The Cable

Levin: Obama backed McChrystal in Afghanistan meeting

President Obama expressed strong support for Afghanistan commander Gen. Stanley McChrystal in his meeting with lawmakers this afternoon, Senate Armed Services Committee chairman Carl Levin reported upon returning to Capitol Hill. Several lawmakers used their short speaking time at the marathon briefing/discussion at the White House to weigh in on the firestorm created by the ...

President Obama expressed strong support for Afghanistan commander Gen. Stanley McChrystal in his meeting with lawmakers this afternoon, Senate Armed Services Committee chairman Carl Levin reported upon returning to Capitol Hill.

Several lawmakers used their short speaking time at the marathon briefing/discussion at the White House to weigh in on the firestorm created by the perception that McChrystal’s statements in speeches and interviews were meant to pressure Obama to increase troop levels or represented insubordination because he was getting ahead of the ongoing Afghanistan policy review.

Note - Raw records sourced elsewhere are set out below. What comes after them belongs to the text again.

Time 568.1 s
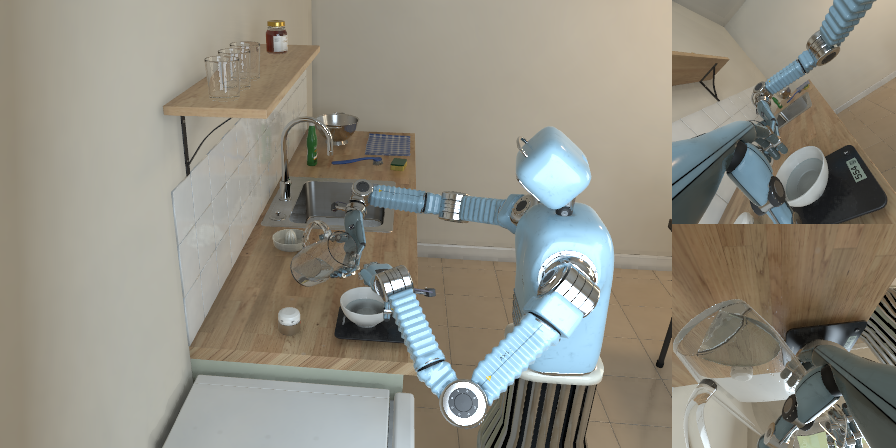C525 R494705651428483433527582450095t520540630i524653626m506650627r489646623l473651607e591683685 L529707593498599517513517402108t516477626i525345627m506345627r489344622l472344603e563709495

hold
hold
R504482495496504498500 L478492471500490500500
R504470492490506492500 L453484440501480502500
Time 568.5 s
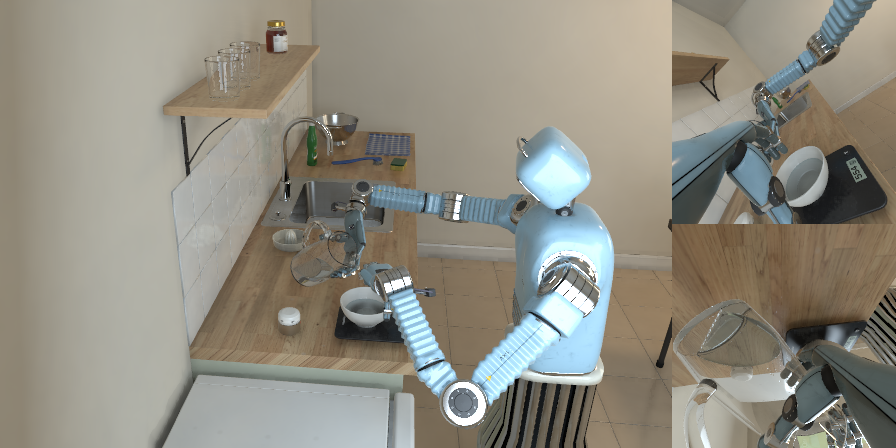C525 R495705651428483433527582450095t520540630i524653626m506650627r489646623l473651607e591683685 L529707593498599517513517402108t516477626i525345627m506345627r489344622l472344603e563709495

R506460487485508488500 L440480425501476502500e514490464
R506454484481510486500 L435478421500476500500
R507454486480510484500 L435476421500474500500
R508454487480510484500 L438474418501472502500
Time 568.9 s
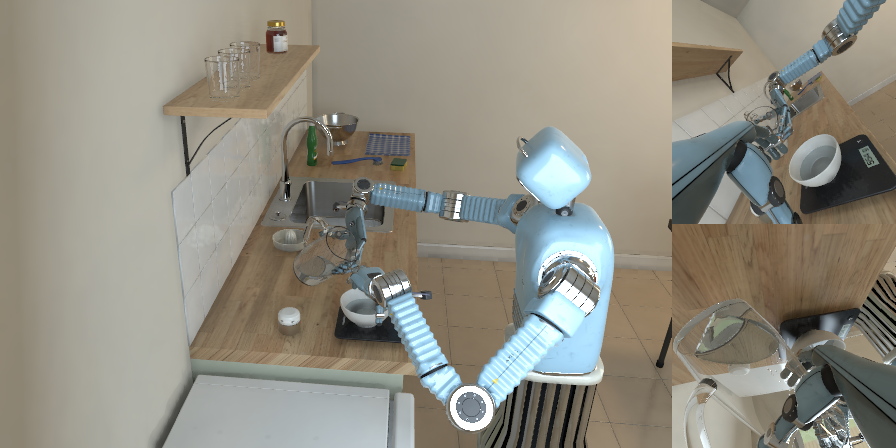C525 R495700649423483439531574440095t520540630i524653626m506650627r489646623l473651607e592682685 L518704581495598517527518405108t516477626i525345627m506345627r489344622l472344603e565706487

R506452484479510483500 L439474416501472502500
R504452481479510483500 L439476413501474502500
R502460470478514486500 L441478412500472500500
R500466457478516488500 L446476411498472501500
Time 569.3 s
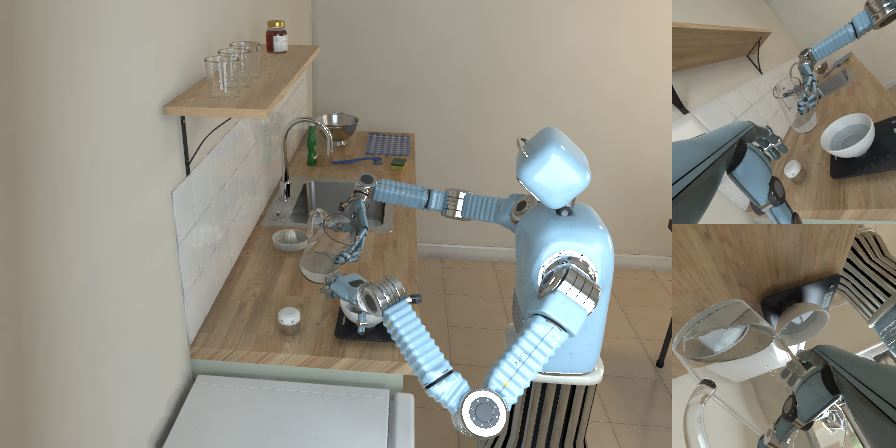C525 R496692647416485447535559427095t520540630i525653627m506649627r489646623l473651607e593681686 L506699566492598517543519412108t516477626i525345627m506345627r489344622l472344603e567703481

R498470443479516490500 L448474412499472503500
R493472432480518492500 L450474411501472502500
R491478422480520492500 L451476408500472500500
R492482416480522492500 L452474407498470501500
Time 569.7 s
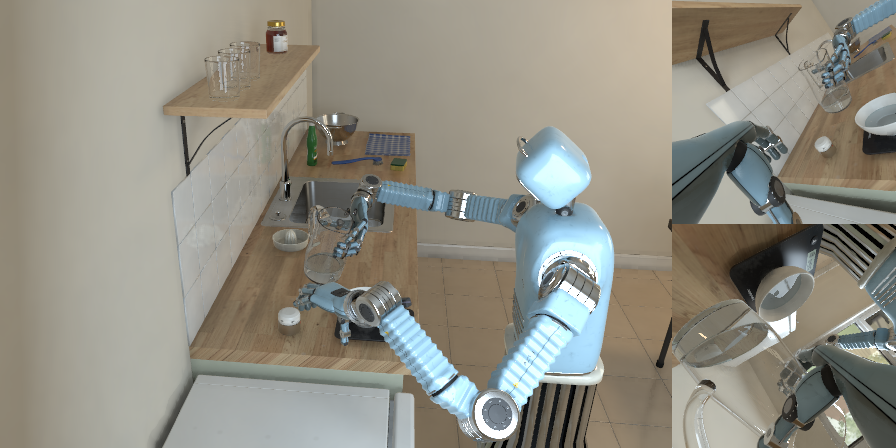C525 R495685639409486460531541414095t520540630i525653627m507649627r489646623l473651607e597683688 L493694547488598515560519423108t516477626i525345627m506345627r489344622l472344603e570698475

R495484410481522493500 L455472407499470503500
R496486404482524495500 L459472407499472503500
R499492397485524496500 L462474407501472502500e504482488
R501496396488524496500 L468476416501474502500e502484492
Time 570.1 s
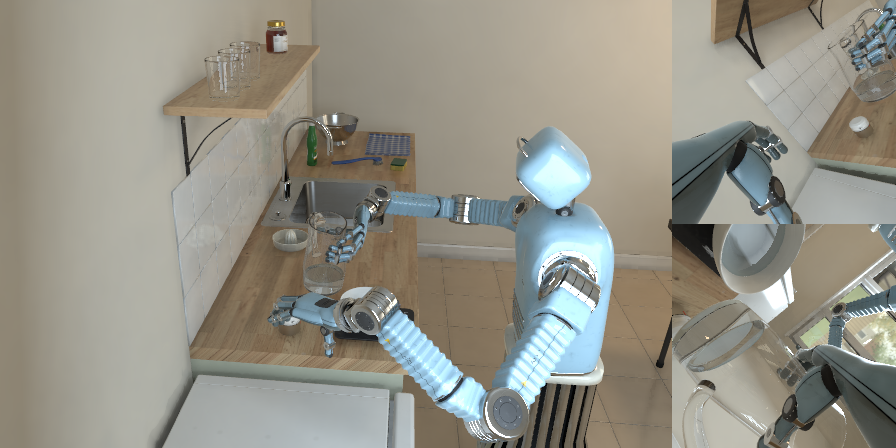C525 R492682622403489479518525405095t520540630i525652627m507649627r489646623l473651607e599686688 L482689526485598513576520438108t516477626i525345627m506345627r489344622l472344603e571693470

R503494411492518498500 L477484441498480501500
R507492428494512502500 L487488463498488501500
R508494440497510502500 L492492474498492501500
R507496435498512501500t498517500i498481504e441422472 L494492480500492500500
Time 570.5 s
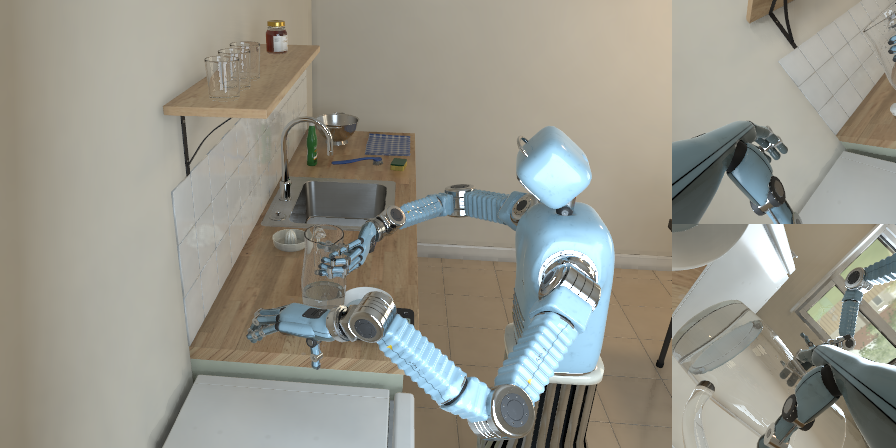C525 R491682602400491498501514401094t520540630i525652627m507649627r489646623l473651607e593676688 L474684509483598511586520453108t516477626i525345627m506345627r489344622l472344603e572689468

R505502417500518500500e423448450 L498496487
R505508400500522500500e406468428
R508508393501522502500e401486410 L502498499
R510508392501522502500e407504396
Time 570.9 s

"People talked about how good of a commander he’s got in the field and [Obama] agreed. People said he ought to put a lot of stock in what that commander says, and he agreed with that. Of course, others pointed out that there’s a chain of command above McChrystal that he ought to listen to, and he agreed with that as well," Levin said.

But Levin said that story was overblown and that the president and his field commander are on the same page.

"There’s no rift with McChrystal," said Levin, "[Obama] said he picked McChrystal and he wants McChrystal to be direct … He reiterated that McChrystal is very supportive of the deliberative process and getting the strategy right before focusing on the troop levels or resources."

Someone who is not on the same page as McChrystal is Levin himself, who said he told Obama clearly at the large meeting and during a private conversation afterwards that he was opposed to sending more combat troops past what it would take to protect additional trainers for the Afghan security forces.

"I don’t think we should be sending in more combat troops, because the downsides of doing that outweigh the additional value," Levin said, who added that "A lot of Republicans spoke as if they very much support what he is trying to do, in terms of the general direction in which he’s heading."